Docs: Ban Soda Pop In Schools

Students purchase sodas on campus, James Monroe High School, Los Angeles, California, 8-26-02
AP
Soda pop and some other soft drinks should be eliminated from schools to help tackle the nation's obesity epidemic and pediatricians should work with their local schools to ensure that children are offered healthful alternatives, the American Academy of Pediatrics says.

In a new policy statement, the academy says doctors should contact superintendents and school board members and "emphasize the notion that every school in every district shares a responsibility for the nutritional health of its students."

Some schools already limit contracts with vendors of soft drinks and fast foods, though the soft drink industry has fought efforts by some states to mandate such restrictions.

While some schools rely on funds from vending machines to pay for student activities, the new policy says elementary and high schools should avoid such contracts, and that those with existing contracts should impose restrictions to avoid promoting excessive consumption by kids.

The policy appears in the January issue of Pediatrics, being published Monday.

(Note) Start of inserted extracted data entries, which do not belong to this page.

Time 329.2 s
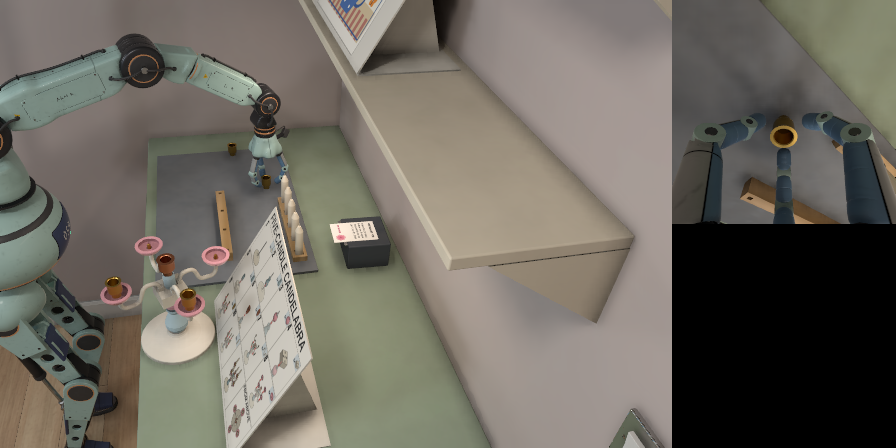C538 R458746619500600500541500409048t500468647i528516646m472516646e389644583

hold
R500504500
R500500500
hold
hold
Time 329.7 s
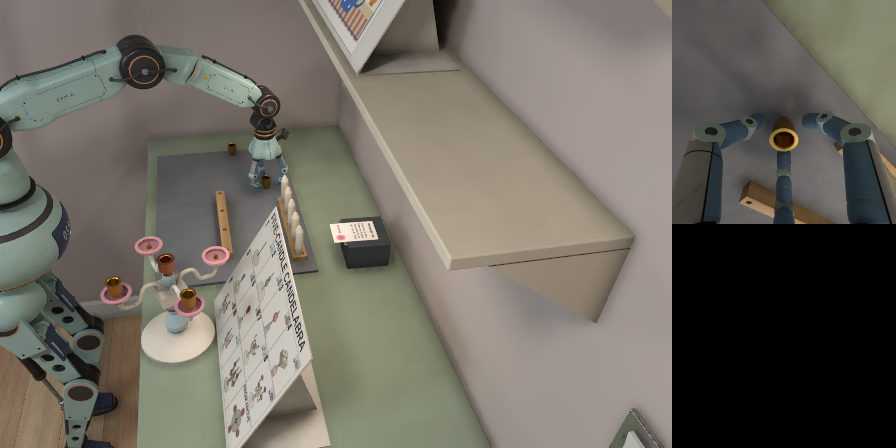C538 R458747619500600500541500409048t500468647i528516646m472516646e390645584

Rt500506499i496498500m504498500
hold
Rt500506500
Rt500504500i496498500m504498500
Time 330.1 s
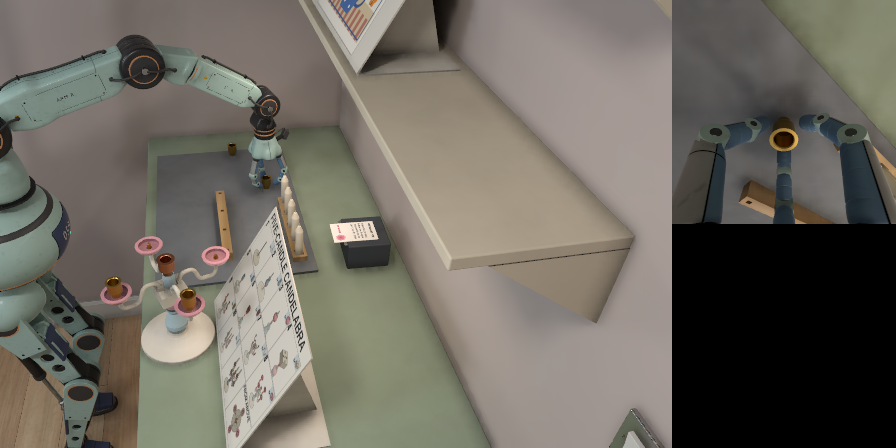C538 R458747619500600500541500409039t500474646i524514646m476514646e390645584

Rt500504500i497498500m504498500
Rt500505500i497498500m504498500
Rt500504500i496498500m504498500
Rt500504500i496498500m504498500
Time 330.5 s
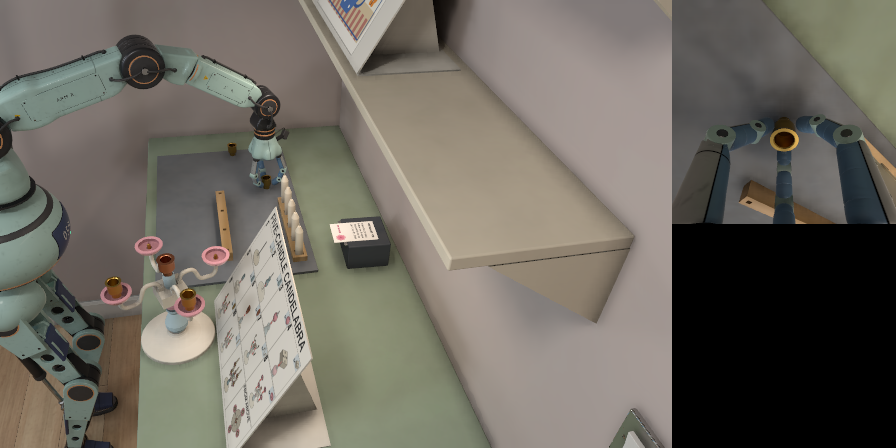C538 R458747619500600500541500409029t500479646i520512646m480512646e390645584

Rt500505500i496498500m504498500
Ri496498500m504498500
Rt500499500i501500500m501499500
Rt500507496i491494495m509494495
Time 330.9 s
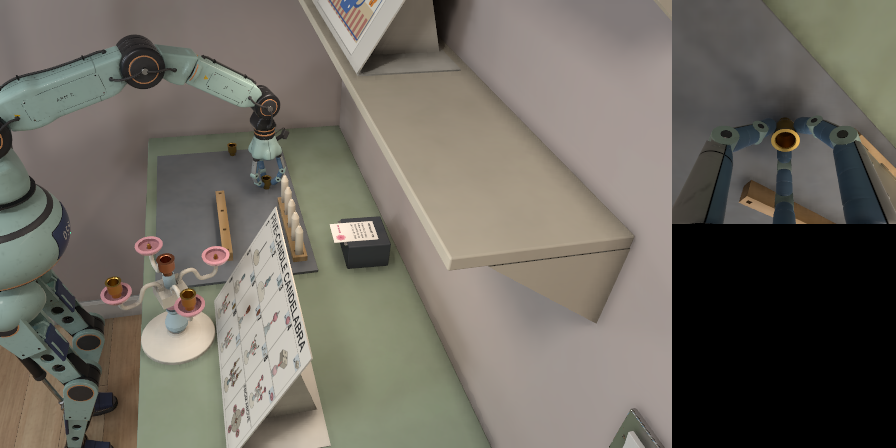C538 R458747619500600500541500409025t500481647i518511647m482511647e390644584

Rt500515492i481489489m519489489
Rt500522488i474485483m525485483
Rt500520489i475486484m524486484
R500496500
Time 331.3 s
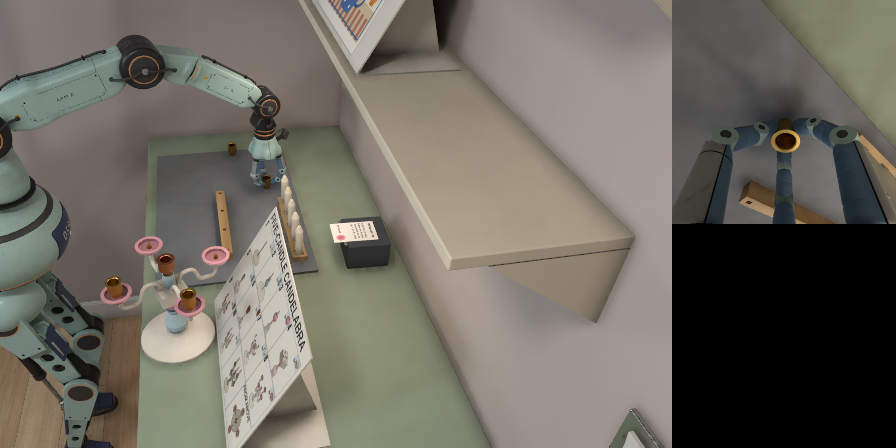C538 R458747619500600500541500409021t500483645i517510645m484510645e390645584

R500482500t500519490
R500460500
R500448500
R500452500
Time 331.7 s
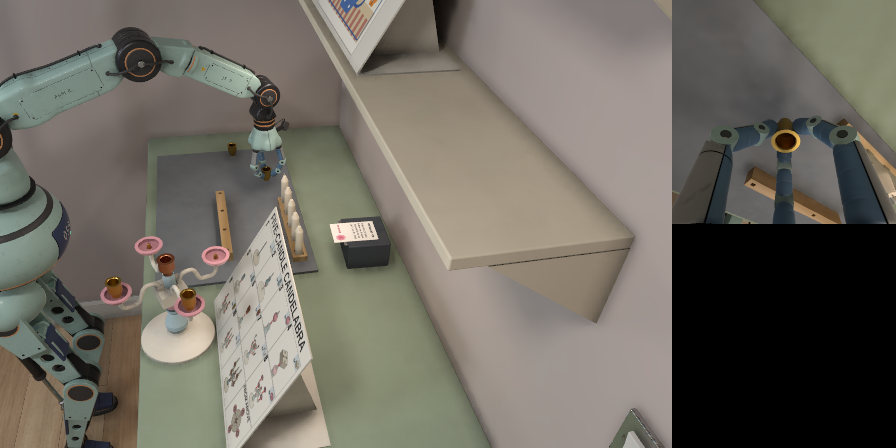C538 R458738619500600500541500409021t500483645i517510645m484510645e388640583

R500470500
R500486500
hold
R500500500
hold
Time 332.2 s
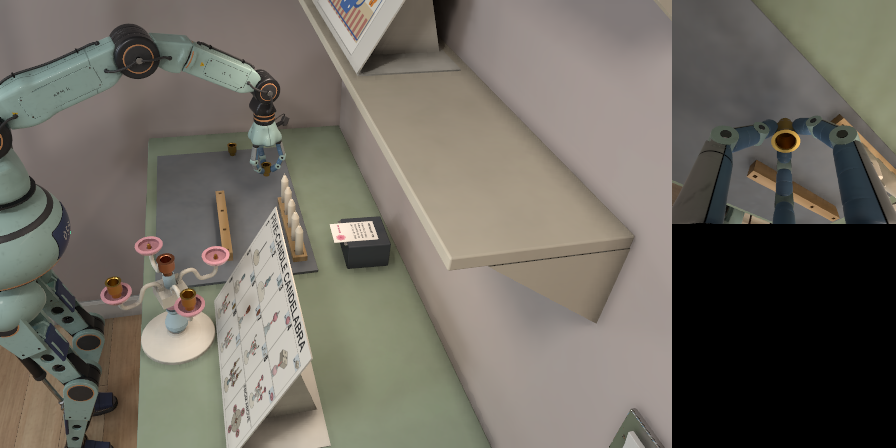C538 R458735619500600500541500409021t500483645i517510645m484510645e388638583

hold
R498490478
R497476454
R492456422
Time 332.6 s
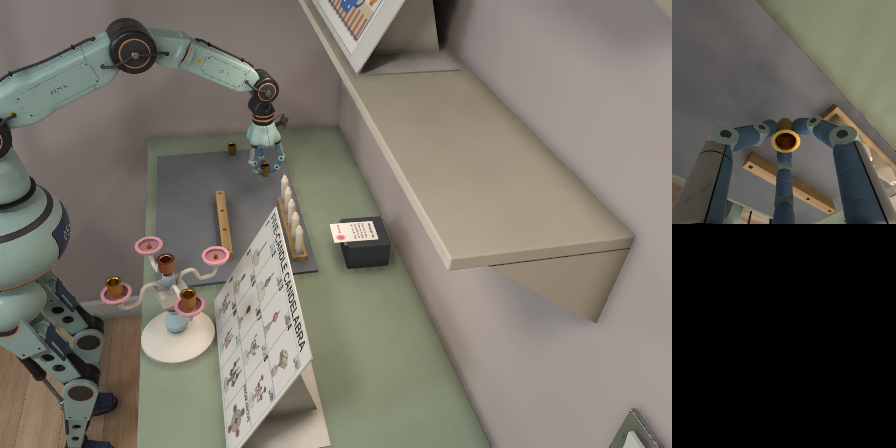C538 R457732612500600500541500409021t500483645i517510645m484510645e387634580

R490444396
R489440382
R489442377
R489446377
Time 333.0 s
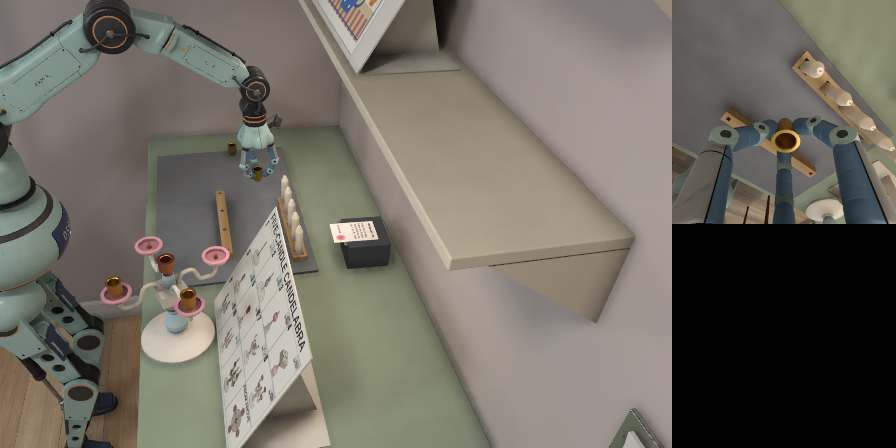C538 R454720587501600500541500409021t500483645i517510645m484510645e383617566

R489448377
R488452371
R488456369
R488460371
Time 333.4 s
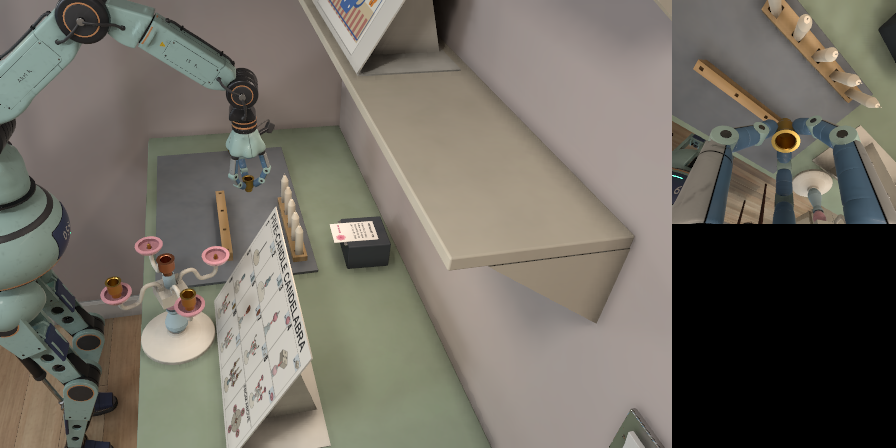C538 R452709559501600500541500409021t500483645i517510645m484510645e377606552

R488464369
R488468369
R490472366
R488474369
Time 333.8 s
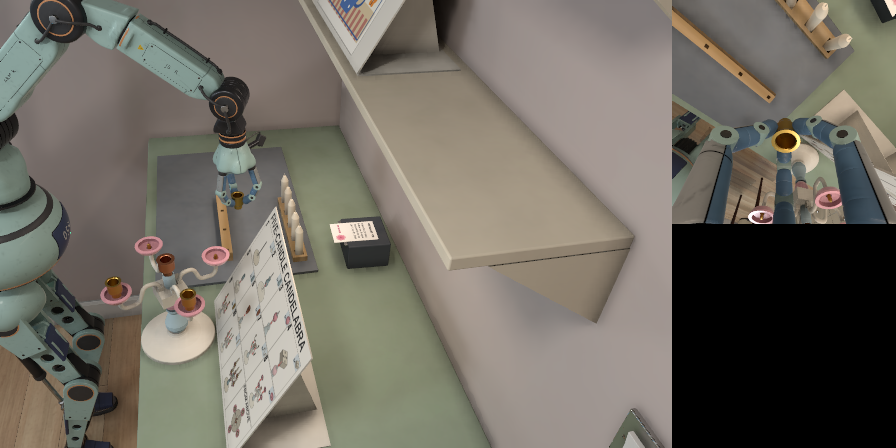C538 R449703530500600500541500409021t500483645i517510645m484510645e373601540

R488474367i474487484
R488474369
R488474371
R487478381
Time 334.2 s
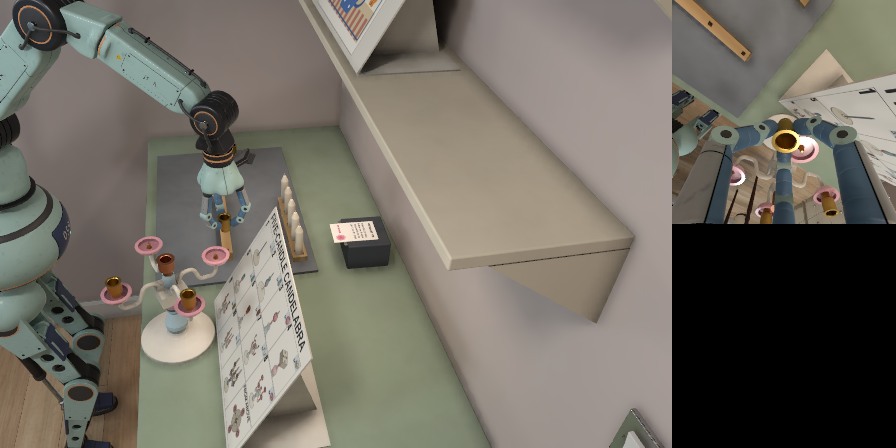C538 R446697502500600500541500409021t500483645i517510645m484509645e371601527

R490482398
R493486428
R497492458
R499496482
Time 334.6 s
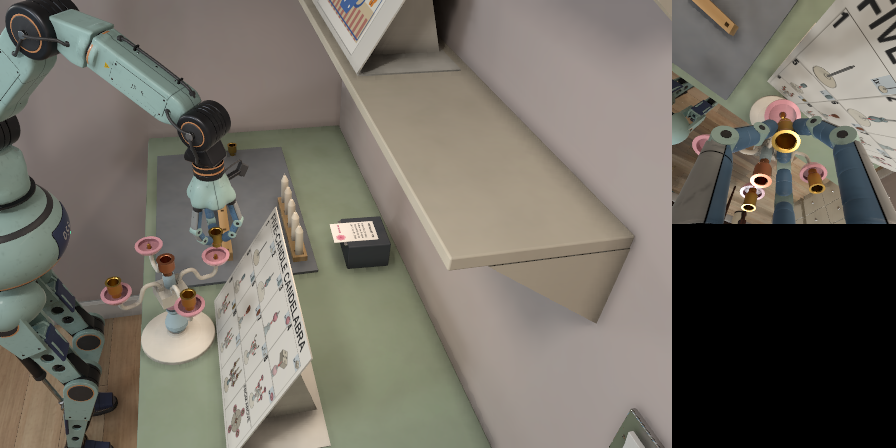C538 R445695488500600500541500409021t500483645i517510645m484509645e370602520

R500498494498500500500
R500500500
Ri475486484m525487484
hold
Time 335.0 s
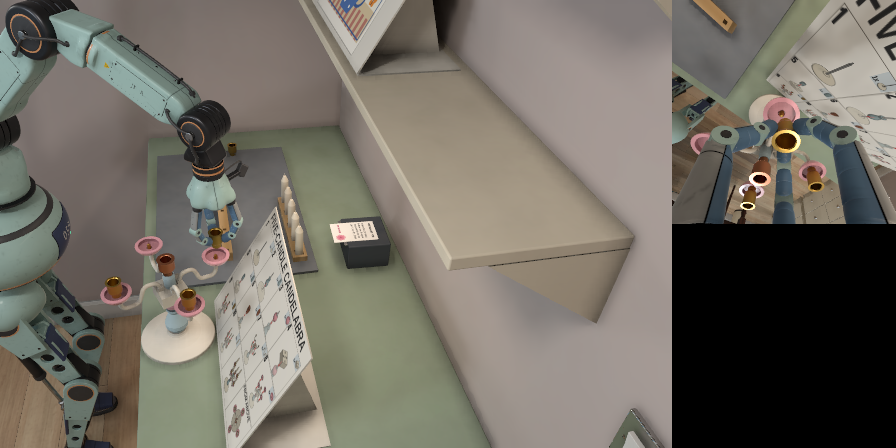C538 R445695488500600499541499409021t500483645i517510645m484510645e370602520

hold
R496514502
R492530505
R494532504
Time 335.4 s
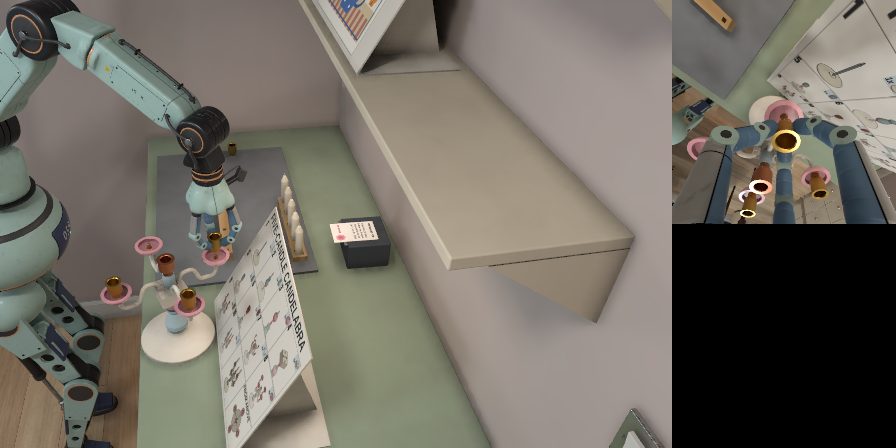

"The purpose of the statement is to give parents and superintendents and school board members and teachers, too, an awareness of the fact that they're playing a role in the current obesity crisis, and that they have measures at their disposal" to address it, said Dr. Robert D. Murray, the policy's lead author.

About 15 percent of U.S. youngsters aged 6 to 19 are seriously overweight. That is nearly 9 million youths and triple the number in a similar assessment from 1980.

Soft drinks are a common source of excess calories that can contribute to weight gain, and soft drink consumers at all ages have a higher daily calorie intake than non-consumers, the academy's policy said. It cites data showing that 56 percent to 85 percent of school-age children consume at least one soft drink daily, most often sugared rather than diet sodas.

The National Soft Drink Association, which represents most soft drink makers nationwide, said the new policy is misguided and goes too far.

"Soft drinks can be a part of a balanced lifestyle and are a nice treat," said Jim Finkelstein, the association's executive director.